Gallery  February 23, 2026  Jane Horowitz

Tavares Strachan’s Immersive Multisensory Installations at LACMA

Courtesy of the artist

Robert, 2018, 64 × 17 × 17 in., Neon, Pyrex, transformers, and MDF box

Tavares Strachan approaches art the way he thinks about music—fluid, improvisational, and open to interpretation. “Because I grew up listening to so much music, I just love the idea that it frees you up,” he said in an interview at the Los Angeles County Museum of Art (LACMA). “It doesn’t put this constraint on what you’re looking at. It empowers you in a way that visual art doesn’t.”

Courtesy of the artist

Six Thousand Years, 2018, UV ink, pigment, enamel, vinyl, graphite, mylar, spray paint, collage, oil stick, sintra, and acrylic

That sense of rhythm and release animates The Day Tomorrow Began, Strachan’s first major Los Angeles museum exhibition.
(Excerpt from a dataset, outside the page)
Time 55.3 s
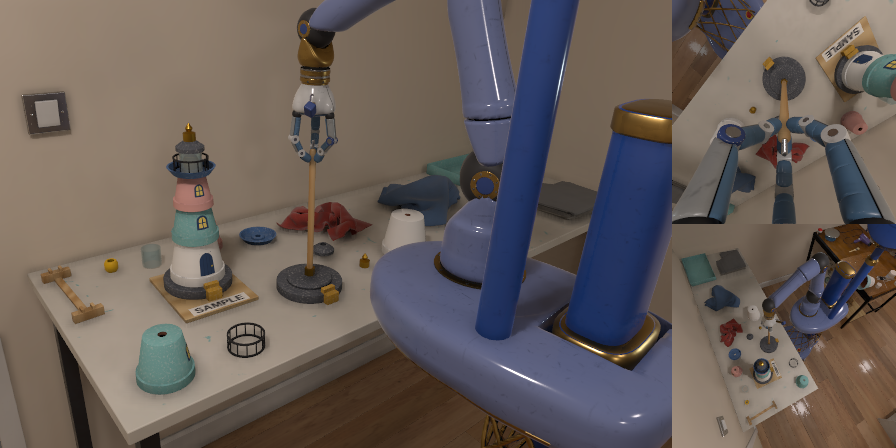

Co-organized with the Columbus Museum of Art and curated at LACMA by Diana Nawi, the show gathers more than 20 new works, including one of Strachan’s largest neon pieces and sculptures to date. Together, they form a kind of visual symphony, blending sculpture, painting, and text into a multisensory meditation on history, ritual, and the Black diaspora.
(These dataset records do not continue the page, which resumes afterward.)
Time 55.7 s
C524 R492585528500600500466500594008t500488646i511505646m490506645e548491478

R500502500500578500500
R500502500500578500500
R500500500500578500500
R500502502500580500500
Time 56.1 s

Experiencing the exhibition, visitors move through a sequence of thematic rooms, shifting continually between the personal and the historical. A 2022 MacArthur “Genius Grant” recipient, Strachan inverts bodies and belief systems, layers faces within symbols, and asks viewers to reconsider not just events, but how history itself is constructed.

The journey begins in The Encyclopedia Room, anchored by The Encyclopedia of Invisibility (walnut #3) (2018), a 17,000-entry reference work documenting people, places, and events omitted from mainstream history. Pages from the book appear in Six Thousand Years (2018), a wall-sized collage spanning cartographers, activists, and memorials such as the 1991 Santa Cruz Massacre in East Timor, where Indonesian troops killed at least 250 peaceful protesters.

Courtesy of the artist

A Map of the Crown (Amasunzu Black), 2023, Bronze and flocked hair, 19 3/4 × 13 3/4 × 11 3/4 in.
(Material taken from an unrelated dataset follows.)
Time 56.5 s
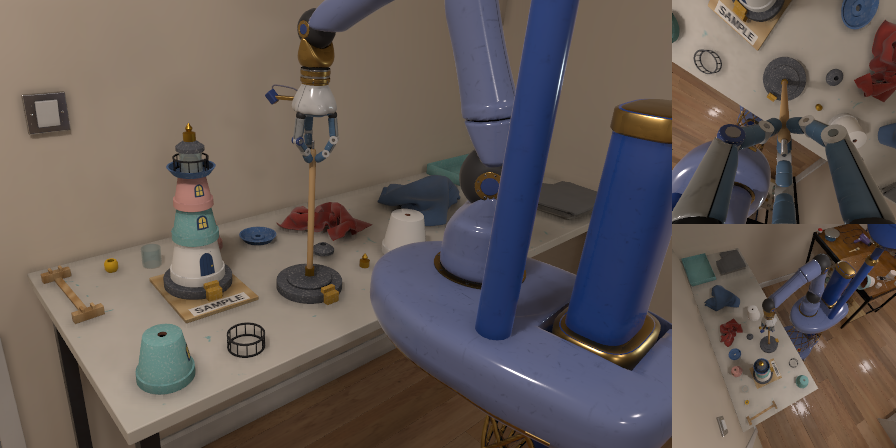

From there, visitors enter The Barbershop, a full-scale reconstruction of an everyday ritual space. Two flocked-hair paintingsMind Field No. 3 and No. 5 (2023), hang beside bronze busts from A Map of the Crown series (2023), linking craftsmanship and community through the iconography of Black haircare.

Nearby, Monument Hall offers a second kind of recontextualization—heroes (and their oppressors)—from Strachan’s encyclopedia recast in bronzeIn Praise of Midnight (Christophe x Napoleon) (2025) pairs Haitian King Henri Christophe with an inverted Napoleon Bonaparte, referencing France’s failed attempt to reinstate slavery in Haiti. Other juxtapositions, such as In Praise of Midnight (Biko x Churchill) (2025), place resistance and empire in direct confrontation.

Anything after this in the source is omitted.